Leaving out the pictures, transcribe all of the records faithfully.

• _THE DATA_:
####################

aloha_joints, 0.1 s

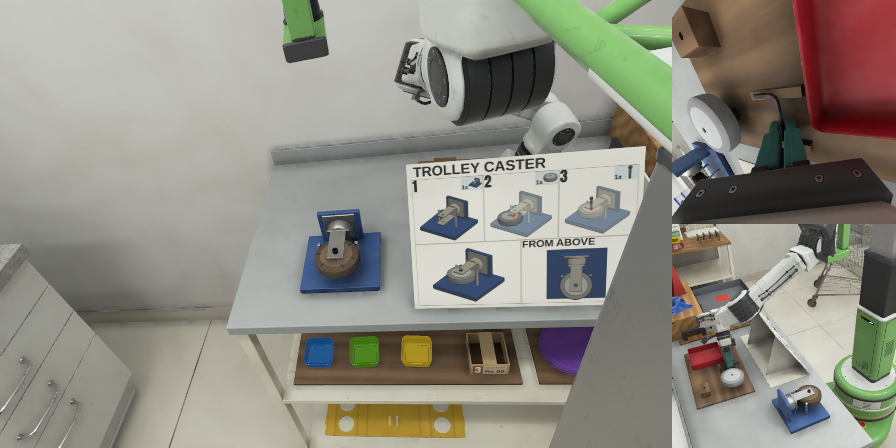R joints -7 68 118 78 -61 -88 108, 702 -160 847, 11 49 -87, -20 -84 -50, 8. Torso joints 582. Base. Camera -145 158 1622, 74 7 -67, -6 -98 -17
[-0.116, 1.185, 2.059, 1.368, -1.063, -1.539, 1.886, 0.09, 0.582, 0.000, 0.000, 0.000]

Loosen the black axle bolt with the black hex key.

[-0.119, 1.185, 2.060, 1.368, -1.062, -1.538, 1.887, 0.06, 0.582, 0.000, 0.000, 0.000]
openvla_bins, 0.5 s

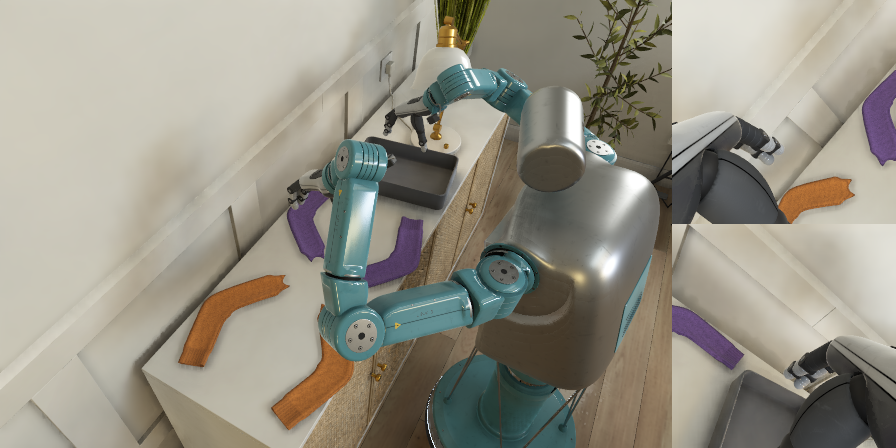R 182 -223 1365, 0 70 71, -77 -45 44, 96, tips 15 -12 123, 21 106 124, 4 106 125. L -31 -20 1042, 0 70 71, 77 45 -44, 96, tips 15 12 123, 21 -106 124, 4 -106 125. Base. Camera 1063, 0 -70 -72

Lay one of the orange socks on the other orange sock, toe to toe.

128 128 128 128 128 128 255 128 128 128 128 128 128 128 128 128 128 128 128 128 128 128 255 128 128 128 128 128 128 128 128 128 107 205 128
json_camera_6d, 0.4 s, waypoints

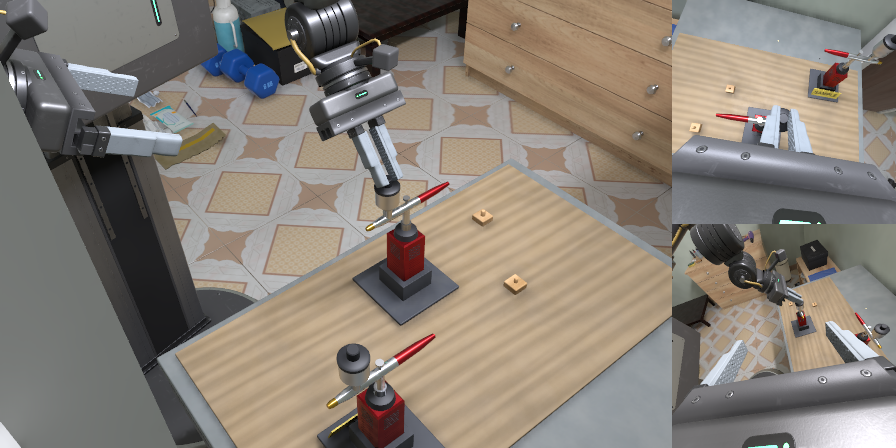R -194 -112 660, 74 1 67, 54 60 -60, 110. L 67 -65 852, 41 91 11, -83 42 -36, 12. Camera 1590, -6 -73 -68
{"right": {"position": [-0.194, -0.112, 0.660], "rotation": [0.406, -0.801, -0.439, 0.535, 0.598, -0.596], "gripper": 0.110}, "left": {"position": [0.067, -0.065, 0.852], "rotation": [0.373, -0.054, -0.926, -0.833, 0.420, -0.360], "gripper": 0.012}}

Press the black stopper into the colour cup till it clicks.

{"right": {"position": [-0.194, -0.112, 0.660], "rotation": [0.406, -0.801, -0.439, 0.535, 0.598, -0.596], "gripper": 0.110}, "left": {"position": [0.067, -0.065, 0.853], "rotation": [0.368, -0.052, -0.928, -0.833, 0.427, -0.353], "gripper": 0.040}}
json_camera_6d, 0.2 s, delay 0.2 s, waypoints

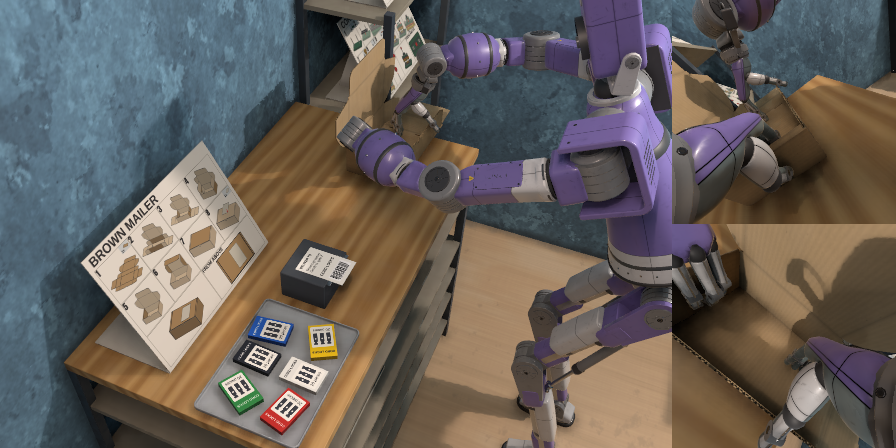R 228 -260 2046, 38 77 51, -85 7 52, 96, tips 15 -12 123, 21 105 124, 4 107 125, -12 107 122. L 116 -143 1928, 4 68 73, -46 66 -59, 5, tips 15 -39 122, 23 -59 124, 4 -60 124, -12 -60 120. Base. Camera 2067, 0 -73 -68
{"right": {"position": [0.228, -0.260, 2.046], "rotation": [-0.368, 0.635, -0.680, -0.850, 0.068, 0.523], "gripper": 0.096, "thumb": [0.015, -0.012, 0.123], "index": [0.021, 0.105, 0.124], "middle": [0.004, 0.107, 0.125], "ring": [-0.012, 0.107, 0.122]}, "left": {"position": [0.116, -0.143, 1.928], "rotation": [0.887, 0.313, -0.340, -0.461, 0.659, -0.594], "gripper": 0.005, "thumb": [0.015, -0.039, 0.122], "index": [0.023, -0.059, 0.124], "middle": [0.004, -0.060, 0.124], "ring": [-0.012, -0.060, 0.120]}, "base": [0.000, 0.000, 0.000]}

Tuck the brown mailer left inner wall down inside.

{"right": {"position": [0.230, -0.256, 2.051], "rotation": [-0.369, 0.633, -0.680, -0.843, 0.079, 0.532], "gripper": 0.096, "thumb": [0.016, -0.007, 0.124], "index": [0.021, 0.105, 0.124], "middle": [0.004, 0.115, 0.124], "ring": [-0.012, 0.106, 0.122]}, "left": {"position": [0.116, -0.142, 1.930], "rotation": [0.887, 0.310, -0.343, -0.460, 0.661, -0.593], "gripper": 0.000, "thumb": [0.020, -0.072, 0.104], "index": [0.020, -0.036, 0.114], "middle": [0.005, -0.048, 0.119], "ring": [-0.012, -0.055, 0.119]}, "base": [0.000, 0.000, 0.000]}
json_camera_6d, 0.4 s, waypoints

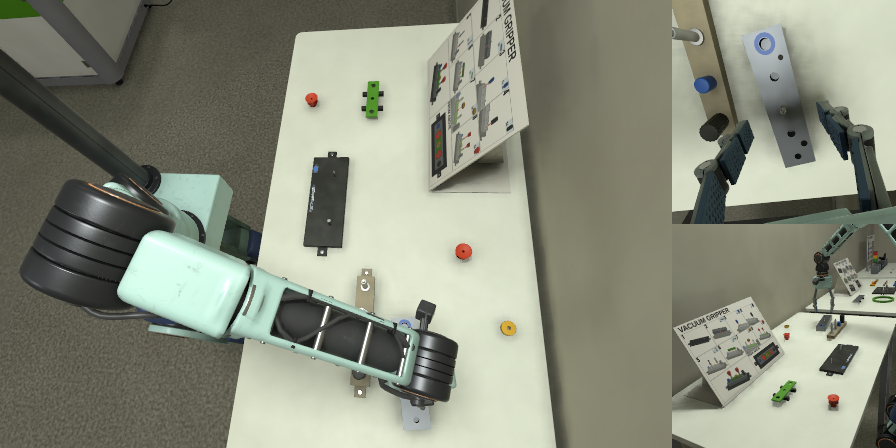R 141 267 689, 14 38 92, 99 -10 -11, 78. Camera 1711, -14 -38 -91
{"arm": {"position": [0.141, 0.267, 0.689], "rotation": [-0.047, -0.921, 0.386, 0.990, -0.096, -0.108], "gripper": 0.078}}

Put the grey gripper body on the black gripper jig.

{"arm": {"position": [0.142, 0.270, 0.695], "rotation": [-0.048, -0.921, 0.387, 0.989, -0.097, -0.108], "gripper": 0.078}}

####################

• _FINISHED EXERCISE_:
aloha_joints, 0.1 s

R joints -7 68 118 78 -61 -88 108, 702 -160 847, 11 49 -87, -20 -84 -50, 8. Torso joints 582. Base. Camera -145 158 1622, 74 7 -67, -6 -98 -17
[-0.116, 1.185, 2.059, 1.368, -1.063, -1.539, 1.886, 0.09, 0.582, 0.000, 0.000, 0.000]

Loosen the black axle bolt with the black hex key.

[-0.119, 1.185, 2.060, 1.368, -1.062, -1.538, 1.887, 0.06, 0.582, 0.000, 0.000, 0.000]
openvla_bins, 0.5 s

R 182 -223 1365, 0 70 71, -77 -45 44, 96, tips 15 -12 123, 21 106 124, 4 106 125. L -31 -20 1042, 0 70 71, 77 45 -44, 96, tips 15 12 123, 21 -106 124, 4 -106 125. Base. Camera 1063, 0 -70 -72

Lay one of the orange socks on the other orange sock, toe to toe.

128 128 128 128 128 128 255 128 128 128 128 128 128 128 128 128 128 128 128 128 128 128 255 128 128 128 128 128 128 128 128 128 107 205 128
json_camera_6d, 0.4 s, waypoints

R -194 -112 660, 74 1 67, 54 60 -60, 110. L 67 -65 852, 41 91 11, -83 42 -36, 12. Camera 1590, -6 -73 -68
{"right": {"position": [-0.194, -0.112, 0.660], "rotation": [0.406, -0.801, -0.439, 0.535, 0.598, -0.596], "gripper": 0.110}, "left": {"position": [0.067, -0.065, 0.852], "rotation": [0.373, -0.054, -0.926, -0.833, 0.420, -0.360], "gripper": 0.012}}

Press the black stopper into the colour cup till it clicks.

{"right": {"position": [-0.194, -0.112, 0.660], "rotation": [0.406, -0.801, -0.439, 0.535, 0.598, -0.596], "gripper": 0.110}, "left": {"position": [0.067, -0.065, 0.853], "rotation": [0.368, -0.052, -0.928, -0.833, 0.427, -0.353], "gripper": 0.040}}
json_camera_6d, 0.2 s, delay 0.2 s, waypoints

R 228 -260 2046, 38 77 51, -85 7 52, 96, tips 15 -12 123, 21 105 124, 4 107 125, -12 107 122. L 116 -143 1928, 4 68 73, -46 66 -59, 5, tips 15 -39 122, 23 -59 124, 4 -60 124, -12 -60 120. Base. Camera 2067, 0 -73 -68
{"right": {"position": [0.228, -0.260, 2.046], "rotation": [-0.368, 0.635, -0.680, -0.850, 0.068, 0.523], "gripper": 0.096, "thumb": [0.015, -0.012, 0.123], "index": [0.021, 0.105, 0.124], "middle": [0.004, 0.107, 0.125], "ring": [-0.012, 0.107, 0.122]}, "left": {"position": [0.116, -0.143, 1.928], "rotation": [0.887, 0.313, -0.340, -0.461, 0.659, -0.594], "gripper": 0.005, "thumb": [0.015, -0.039, 0.122], "index": [0.023, -0.059, 0.124], "middle": [0.004, -0.060, 0.124], "ring": [-0.012, -0.060, 0.120]}, "base": [0.000, 0.000, 0.000]}

Tuck the brown mailer left inner wall down inside.

{"right": {"position": [0.230, -0.256, 2.051], "rotation": [-0.369, 0.633, -0.680, -0.843, 0.079, 0.532], "gripper": 0.096, "thumb": [0.016, -0.007, 0.124], "index": [0.021, 0.105, 0.124], "middle": [0.004, 0.115, 0.124], "ring": [-0.012, 0.106, 0.122]}, "left": {"position": [0.116, -0.142, 1.930], "rotation": [0.887, 0.310, -0.343, -0.460, 0.661, -0.593], "gripper": 0.000, "thumb": [0.020, -0.072, 0.104], "index": [0.020, -0.036, 0.114], "middle": [0.005, -0.048, 0.119], "ring": [-0.012, -0.055, 0.119]}, "base": [0.000, 0.000, 0.000]}
json_camera_6d, 0.4 s, waypoints

R 141 267 689, 14 38 92, 99 -10 -11, 78. Camera 1711, -14 -38 -91
{"arm": {"position": [0.141, 0.267, 0.689], "rotation": [-0.047, -0.921, 0.386, 0.990, -0.096, -0.108], "gripper": 0.078}}

Put the grey gripper body on the black gripper jig.

{"arm": {"position": [0.142, 0.270, 0.695], "rotation": [-0.048, -0.921, 0.387, 0.989, -0.097, -0.108], "gripper": 0.078}}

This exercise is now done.